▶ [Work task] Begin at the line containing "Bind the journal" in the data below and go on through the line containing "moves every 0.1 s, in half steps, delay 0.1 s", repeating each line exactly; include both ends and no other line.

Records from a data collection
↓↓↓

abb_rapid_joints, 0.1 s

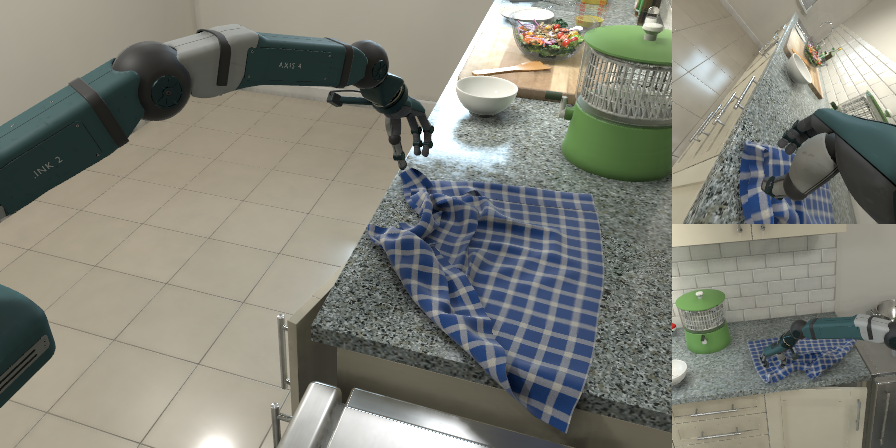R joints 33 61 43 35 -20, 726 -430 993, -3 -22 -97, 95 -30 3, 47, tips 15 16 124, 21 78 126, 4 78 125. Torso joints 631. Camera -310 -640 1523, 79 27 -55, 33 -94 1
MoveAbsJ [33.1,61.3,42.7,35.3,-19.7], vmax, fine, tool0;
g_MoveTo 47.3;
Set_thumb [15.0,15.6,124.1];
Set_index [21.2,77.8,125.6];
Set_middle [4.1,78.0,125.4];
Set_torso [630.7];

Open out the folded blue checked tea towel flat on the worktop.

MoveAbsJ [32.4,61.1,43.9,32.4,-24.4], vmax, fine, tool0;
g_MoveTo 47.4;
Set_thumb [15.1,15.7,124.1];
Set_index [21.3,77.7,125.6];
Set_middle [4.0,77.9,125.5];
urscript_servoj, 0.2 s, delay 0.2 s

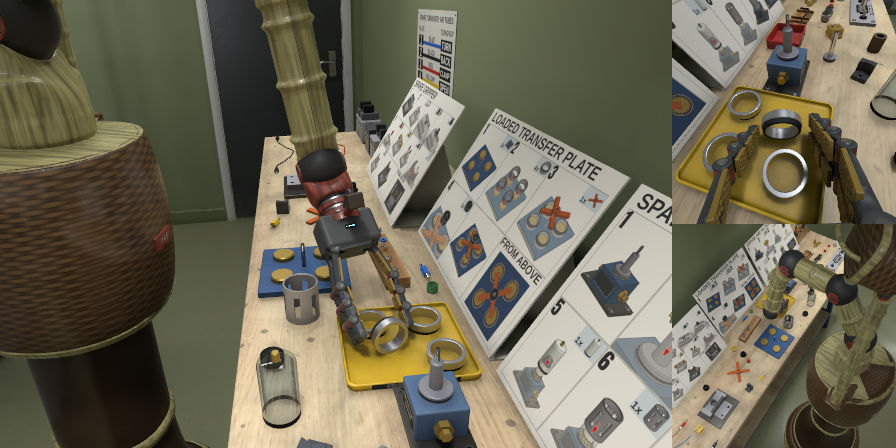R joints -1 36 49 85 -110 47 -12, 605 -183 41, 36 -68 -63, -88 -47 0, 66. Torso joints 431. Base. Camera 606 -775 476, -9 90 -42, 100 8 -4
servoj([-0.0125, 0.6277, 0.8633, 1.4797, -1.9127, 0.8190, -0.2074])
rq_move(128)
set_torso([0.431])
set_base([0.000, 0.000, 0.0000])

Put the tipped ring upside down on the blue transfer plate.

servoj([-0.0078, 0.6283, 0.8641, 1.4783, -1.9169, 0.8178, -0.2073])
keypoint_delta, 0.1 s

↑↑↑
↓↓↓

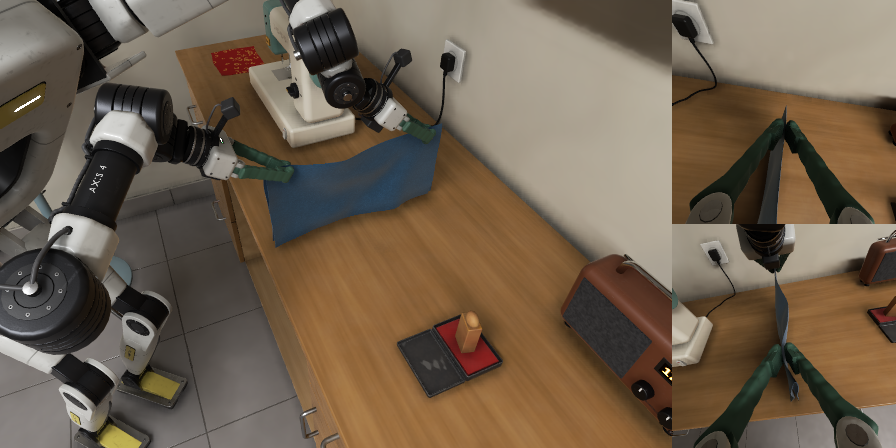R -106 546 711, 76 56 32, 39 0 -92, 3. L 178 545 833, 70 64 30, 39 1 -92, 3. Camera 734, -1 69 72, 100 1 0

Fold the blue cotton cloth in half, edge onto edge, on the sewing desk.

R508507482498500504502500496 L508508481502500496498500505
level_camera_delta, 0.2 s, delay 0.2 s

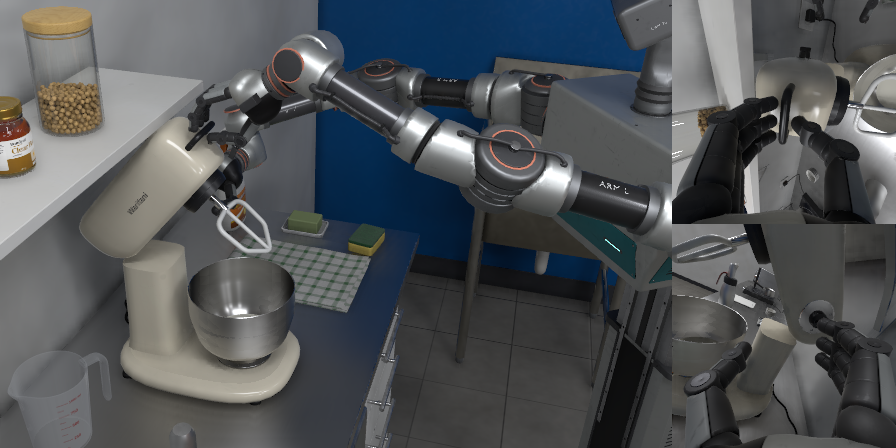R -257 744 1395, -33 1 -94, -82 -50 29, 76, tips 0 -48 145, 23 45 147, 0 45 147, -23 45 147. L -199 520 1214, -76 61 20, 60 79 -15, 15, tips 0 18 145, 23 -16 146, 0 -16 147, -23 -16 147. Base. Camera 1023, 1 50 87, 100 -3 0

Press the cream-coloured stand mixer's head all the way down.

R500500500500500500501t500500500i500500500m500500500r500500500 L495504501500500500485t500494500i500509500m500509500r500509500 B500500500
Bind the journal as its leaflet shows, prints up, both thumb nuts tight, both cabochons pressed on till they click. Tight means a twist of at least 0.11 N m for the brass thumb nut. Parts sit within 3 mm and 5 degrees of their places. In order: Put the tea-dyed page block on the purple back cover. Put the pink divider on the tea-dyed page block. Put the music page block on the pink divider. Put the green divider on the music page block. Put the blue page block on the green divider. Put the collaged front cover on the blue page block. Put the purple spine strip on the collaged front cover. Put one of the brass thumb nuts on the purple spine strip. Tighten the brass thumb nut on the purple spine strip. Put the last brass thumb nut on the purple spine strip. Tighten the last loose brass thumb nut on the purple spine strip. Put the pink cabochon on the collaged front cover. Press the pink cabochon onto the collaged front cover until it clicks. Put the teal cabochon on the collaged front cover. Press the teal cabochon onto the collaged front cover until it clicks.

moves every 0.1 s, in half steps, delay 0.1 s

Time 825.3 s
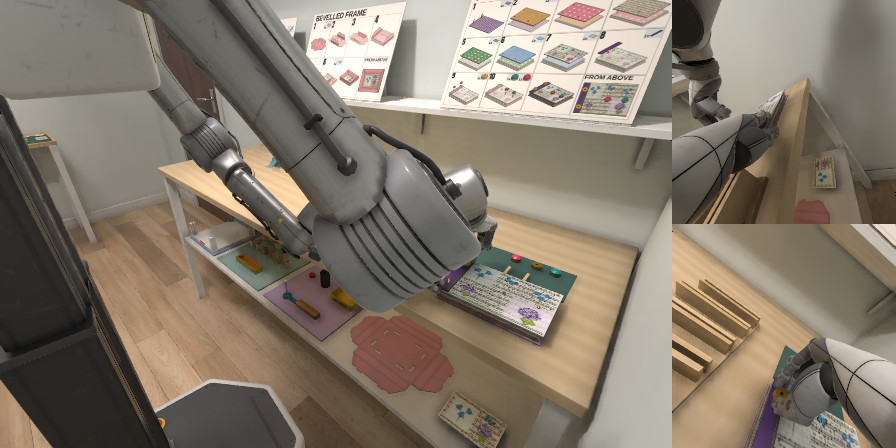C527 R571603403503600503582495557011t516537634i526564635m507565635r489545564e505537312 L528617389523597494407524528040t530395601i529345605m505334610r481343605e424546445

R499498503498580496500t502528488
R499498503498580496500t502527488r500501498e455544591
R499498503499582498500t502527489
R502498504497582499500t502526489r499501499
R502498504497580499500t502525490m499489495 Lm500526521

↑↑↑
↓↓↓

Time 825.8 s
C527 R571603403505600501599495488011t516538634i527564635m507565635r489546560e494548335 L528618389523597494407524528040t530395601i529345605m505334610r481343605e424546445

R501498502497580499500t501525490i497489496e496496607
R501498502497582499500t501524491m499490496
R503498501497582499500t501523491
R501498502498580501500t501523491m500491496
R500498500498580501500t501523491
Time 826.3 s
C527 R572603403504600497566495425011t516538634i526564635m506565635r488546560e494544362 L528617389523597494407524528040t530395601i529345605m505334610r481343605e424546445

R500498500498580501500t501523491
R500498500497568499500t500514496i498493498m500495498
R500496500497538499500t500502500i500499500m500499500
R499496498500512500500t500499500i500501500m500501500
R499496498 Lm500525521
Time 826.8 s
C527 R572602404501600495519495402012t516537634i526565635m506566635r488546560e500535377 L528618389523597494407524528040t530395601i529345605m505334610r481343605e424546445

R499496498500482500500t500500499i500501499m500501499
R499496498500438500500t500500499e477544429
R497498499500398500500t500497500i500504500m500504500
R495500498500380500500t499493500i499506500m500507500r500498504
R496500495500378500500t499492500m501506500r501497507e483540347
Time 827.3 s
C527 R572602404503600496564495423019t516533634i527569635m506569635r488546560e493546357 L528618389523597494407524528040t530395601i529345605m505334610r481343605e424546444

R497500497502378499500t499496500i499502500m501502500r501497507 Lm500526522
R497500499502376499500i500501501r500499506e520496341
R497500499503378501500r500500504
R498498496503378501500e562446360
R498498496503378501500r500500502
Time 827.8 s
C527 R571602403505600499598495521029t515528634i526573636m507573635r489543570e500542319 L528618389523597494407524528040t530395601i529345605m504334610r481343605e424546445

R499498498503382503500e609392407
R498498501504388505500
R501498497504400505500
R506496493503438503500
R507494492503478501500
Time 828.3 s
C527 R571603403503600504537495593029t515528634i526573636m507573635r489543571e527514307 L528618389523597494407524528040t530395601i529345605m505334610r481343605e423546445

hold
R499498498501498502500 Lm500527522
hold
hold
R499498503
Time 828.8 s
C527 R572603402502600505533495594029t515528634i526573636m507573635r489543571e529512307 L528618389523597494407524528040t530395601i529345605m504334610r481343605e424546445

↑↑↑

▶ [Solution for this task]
Bind the journal as its leaflet shows, prints up, both thumb nuts tight, both cabochons pressed on till they click. Tight means a twist of at least 0.11 N m for the brass thumb nut. Parts sit within 3 mm and 5 degrees of their places. In order: Put the tea-dyed page block on the purple back cover. Put the pink divider on the tea-dyed page block. Put the music page block on the pink divider. Put the green divider on the music page block. Put the blue page block on the green divider. Put the collaged front cover on the blue page block. Put the purple spine strip on the collaged front cover. Put one of the brass thumb nuts on the purple spine strip. Tighten the brass thumb nut on the purple spine strip. Put the last brass thumb nut on the purple spine strip. Tighten the last loose brass thumb nut on the purple spine strip. Put the pink cabochon on the collaged front cover. Press the pink cabochon onto the collaged front cover until it clicks. Put the teal cabochon on the collaged front cover. Press the teal cabochon onto the collaged front cover until it clicks.

moves every 0.1 s, in half steps, delay 0.1 s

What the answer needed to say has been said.